Botswana alongside South Africa, Zimbabwe, Namibia and other SADC countries, is one of the world’s most unequal countries in the world in terms of wealth and income. Worse still, the new revelation that the extent of such inequality remains unknown is even more disturbing.
That is because information on Botswana’s income and wealth distribution is also among the scarcest in the world. A Paris-based research project called the World Inequality Database has developed the Inequality Transparency Index (ITI), which tracks wealth and income inequality in selected countries around the world, including Botswana. In the ITI edition of 2020, Botswana is among the countries that scored between 0.5 and 2 out of 20. That means that working from the highest end of the scale, 80% of the information on Botswana’s income and wealth distribution remains unknown, and the depth of this inequality could be much deeper than is commonly believed.
Available information on income and wealth distributions remains particularly scarce across the world. Says the ITI report:
“This situation is mostly due to the opacity of the financial system, the types of tools used by statistical administrations to track inequality and sometimes the reluctance of governments to publish data they have in hand.
As a consequence, it is particularly difficult to know which groups of the population benefit from economic progress and to build efficient public policies dedicated to the decrease of inequality.”

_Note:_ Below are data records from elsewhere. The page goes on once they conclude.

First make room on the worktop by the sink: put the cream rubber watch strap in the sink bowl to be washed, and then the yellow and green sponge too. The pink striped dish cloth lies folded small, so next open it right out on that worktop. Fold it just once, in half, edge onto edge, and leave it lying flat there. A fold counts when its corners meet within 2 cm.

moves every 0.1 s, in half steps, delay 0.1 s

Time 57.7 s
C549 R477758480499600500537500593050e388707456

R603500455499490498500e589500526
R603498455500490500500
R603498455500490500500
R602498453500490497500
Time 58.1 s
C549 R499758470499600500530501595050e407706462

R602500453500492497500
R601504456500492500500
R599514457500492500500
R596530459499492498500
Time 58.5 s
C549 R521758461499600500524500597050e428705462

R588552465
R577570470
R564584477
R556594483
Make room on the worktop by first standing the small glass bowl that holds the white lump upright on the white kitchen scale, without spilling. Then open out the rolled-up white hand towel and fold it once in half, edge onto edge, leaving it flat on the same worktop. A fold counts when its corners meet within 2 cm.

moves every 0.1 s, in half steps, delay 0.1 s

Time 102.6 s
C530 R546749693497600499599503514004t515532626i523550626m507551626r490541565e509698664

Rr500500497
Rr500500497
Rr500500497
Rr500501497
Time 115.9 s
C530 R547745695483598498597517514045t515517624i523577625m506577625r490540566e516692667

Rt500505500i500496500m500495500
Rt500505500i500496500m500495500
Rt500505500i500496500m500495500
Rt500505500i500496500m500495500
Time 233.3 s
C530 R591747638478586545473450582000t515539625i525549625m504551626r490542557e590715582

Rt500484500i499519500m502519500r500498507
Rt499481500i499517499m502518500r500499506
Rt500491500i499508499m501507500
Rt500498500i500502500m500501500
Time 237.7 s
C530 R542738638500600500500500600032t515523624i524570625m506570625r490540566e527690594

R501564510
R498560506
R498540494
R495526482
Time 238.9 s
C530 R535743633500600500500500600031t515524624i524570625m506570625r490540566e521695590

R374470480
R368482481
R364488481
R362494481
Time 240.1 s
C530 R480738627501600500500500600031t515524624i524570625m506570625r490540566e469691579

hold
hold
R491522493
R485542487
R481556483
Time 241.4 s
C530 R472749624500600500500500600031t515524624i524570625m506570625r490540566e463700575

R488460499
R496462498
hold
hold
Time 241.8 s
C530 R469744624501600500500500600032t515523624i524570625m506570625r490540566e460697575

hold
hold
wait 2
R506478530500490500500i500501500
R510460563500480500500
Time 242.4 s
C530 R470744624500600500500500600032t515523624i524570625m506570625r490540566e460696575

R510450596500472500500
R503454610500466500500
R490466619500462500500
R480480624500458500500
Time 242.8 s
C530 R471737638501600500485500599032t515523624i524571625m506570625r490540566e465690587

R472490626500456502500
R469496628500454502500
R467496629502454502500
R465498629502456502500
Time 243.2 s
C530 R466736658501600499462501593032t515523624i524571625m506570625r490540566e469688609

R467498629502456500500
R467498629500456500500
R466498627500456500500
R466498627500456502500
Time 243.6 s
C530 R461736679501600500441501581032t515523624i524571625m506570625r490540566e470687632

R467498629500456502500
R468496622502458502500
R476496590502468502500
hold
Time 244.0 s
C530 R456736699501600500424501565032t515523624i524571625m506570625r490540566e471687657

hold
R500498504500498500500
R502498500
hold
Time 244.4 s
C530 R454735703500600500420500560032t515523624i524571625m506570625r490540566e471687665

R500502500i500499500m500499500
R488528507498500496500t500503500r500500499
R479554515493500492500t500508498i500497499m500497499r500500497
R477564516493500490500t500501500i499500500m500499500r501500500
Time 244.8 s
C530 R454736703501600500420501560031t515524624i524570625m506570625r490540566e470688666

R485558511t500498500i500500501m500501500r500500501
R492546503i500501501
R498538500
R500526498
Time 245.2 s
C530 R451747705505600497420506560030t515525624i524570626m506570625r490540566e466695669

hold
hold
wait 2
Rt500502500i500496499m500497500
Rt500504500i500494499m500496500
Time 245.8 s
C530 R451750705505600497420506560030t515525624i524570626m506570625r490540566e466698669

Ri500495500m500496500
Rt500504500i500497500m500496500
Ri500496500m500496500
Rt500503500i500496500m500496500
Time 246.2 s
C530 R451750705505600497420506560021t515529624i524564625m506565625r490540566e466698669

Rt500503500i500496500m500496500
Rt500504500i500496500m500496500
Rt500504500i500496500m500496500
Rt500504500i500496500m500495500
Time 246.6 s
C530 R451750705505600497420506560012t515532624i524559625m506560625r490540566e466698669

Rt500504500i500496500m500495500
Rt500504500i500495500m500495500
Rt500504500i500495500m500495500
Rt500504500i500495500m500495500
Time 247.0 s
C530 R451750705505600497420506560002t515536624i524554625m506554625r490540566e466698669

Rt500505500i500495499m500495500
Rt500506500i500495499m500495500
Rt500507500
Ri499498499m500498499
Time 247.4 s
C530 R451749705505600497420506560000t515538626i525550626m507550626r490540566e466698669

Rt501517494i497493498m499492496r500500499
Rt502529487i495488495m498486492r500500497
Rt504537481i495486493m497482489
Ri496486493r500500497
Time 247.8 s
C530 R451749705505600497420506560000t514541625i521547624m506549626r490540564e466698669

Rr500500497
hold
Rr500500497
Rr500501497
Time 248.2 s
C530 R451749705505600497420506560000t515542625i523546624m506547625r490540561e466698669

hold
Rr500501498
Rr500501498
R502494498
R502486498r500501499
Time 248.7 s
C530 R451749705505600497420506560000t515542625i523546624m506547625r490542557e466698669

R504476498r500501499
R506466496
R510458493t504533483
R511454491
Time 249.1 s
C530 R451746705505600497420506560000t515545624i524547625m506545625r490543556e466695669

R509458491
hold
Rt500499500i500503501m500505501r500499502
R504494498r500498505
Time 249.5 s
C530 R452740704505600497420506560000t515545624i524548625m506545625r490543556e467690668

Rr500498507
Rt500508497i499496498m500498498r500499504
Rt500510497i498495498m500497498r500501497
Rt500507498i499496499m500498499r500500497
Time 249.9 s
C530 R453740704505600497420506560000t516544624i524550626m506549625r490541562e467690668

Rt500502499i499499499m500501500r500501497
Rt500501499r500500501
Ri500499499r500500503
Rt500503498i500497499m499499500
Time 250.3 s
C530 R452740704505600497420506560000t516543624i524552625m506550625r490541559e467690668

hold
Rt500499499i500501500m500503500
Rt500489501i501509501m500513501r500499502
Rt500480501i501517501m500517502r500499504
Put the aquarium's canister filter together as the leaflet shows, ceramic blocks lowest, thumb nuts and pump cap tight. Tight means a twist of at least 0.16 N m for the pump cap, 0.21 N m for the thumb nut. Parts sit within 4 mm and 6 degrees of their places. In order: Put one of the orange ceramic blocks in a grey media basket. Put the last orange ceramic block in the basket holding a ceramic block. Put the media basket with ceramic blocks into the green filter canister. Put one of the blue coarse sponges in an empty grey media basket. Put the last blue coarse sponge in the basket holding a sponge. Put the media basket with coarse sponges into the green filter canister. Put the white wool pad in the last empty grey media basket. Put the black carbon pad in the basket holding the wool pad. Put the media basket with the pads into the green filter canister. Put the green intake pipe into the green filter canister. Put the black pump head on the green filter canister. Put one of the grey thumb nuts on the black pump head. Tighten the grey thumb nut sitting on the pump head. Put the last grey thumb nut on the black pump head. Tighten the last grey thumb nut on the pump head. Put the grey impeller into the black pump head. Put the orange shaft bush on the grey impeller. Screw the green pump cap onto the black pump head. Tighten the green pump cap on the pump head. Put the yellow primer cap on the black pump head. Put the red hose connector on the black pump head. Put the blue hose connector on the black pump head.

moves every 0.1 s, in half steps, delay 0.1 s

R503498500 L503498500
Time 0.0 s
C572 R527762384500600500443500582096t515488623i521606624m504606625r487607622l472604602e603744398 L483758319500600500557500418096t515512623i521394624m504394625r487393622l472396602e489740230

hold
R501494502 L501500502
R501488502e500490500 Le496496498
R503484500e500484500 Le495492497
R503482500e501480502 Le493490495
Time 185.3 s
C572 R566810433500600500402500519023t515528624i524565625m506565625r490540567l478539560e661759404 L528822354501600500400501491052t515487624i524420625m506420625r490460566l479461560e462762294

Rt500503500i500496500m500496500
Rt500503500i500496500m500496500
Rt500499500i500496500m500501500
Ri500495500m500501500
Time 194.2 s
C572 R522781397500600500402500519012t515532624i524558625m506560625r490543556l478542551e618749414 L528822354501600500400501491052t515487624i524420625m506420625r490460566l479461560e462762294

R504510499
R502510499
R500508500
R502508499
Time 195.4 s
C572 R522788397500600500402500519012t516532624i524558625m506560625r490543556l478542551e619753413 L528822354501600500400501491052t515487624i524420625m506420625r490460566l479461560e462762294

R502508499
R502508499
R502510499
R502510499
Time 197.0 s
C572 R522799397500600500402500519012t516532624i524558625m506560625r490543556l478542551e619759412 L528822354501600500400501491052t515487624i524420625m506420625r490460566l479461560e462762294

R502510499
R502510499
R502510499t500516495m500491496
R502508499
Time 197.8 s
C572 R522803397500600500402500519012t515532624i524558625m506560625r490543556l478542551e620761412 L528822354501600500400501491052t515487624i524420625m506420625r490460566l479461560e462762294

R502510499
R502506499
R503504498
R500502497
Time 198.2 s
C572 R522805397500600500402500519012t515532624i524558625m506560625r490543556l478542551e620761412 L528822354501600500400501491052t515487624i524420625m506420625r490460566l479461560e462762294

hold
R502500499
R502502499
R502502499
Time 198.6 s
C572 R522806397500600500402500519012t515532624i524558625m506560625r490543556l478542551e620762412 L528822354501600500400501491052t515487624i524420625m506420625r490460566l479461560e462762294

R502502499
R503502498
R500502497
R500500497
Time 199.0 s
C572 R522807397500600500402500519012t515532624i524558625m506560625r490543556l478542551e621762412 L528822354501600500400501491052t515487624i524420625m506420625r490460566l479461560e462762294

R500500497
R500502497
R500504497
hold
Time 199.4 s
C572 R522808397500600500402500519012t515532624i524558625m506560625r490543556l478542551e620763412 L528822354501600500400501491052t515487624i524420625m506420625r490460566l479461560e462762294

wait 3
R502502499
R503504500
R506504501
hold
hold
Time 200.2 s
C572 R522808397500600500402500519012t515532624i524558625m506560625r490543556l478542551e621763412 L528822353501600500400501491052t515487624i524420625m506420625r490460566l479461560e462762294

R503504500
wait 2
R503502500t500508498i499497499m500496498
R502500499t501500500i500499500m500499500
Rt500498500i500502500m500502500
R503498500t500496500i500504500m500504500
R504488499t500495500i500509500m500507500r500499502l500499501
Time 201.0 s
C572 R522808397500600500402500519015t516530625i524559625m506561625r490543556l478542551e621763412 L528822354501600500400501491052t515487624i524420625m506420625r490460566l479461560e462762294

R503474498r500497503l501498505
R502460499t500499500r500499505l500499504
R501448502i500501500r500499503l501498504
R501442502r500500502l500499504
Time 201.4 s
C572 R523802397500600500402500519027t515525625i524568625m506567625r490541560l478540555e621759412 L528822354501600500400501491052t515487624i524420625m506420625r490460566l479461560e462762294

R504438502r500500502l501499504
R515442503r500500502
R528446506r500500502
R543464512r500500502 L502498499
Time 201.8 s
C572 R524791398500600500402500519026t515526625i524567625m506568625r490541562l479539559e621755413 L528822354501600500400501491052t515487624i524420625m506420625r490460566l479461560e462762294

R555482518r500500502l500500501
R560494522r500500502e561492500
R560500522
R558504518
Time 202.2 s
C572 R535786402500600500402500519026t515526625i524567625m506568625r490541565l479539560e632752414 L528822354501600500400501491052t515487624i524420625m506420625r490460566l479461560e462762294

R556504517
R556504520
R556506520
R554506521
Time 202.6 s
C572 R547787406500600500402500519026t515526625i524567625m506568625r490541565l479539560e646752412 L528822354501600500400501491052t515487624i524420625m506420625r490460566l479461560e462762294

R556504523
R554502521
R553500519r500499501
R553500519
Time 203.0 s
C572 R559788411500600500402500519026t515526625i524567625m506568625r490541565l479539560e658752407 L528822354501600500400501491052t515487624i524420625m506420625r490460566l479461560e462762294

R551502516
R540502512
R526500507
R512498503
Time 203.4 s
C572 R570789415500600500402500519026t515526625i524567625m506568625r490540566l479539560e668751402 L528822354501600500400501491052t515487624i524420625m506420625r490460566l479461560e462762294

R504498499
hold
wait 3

Away from the bluntness of the tools used by Statistics Botswana, there is no political will to publish data that would close the information gap on wealth and income inequality. Gaborone Central MP, Dumelang Saleshando tabled a private member’s bill on freedom of information, which the Commonwealth Human Rights Initiative determined to be “well‐drafted in many places based on specific international best practice principles.”
However, the Government Bench shot down the bill, reasoning that a process to introduce similar legislation was in train. Years later, no such law has been introduced but had it been, the World Inequality Database would have been able to gain access to data that would enable it to determine the extent of the wealth and income inequality in Botswana. In a broad sense, the WID supports efforts to introduce freedom of information law and has stated that “access to basic information on the distribution of income and wealth growth should be considered as a public good.”On the whole, the ITI Index reveals that inequality data remains completely insufficient with 16.5 being the maximum grade.
“The maximum grade of 20/20 corresponds to an ideal situation where countries would publish yearly distributional accounts on wealth and income with household surveys matching administrative tax records.
This makes it possible to have precise information on income and wealth statistics among all income and wealth groups, including those at the very top, as well as precise information of social and demographic characteristics of the population.”